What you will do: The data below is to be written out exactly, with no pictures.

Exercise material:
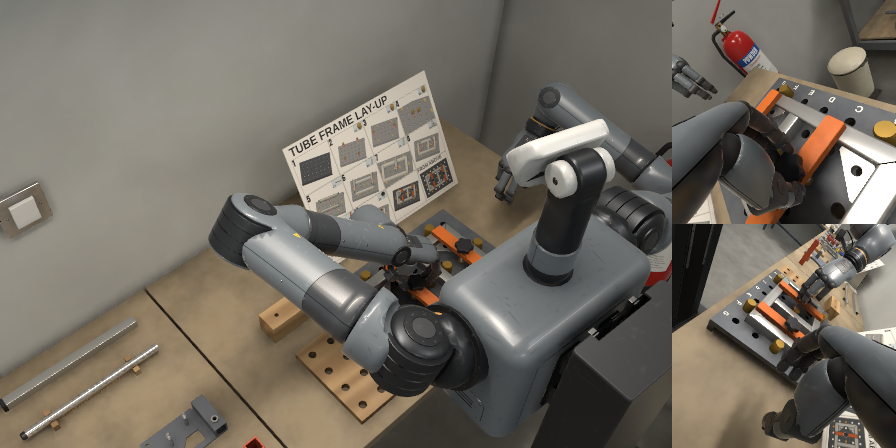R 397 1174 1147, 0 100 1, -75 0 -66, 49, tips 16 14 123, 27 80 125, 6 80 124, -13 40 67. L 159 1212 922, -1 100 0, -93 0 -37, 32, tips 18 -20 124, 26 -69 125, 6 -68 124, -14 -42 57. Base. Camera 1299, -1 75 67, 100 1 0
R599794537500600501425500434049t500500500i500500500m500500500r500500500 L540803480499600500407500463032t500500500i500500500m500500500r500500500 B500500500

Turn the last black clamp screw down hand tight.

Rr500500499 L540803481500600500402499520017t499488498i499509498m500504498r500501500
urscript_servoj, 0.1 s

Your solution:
R 397 1174 1147, 0 100 1, -75 0 -66, 49, tips 16 14 123, 27 80 125, 6 80 124, -13 40 67. L 159 1212 922, -1 100 0, -93 0 -37, 32, tips 18 -20 124, 26 -69 125, 6 -68 124, -14 -42 57. Base. Camera 1299, -1 75 67, 100 1 0
R599794537500600501425500434049t500500500i500500500m500500500r500500500 L540803480499600500407500463032t500500500i500500500m500500500r500500500 B500500500

Turn the last black clamp screw down hand tight.

Rr500500499 L540803481500600500402499520017t499488498i499509498m500504498r500501500
urscript_servoj, 0.1 s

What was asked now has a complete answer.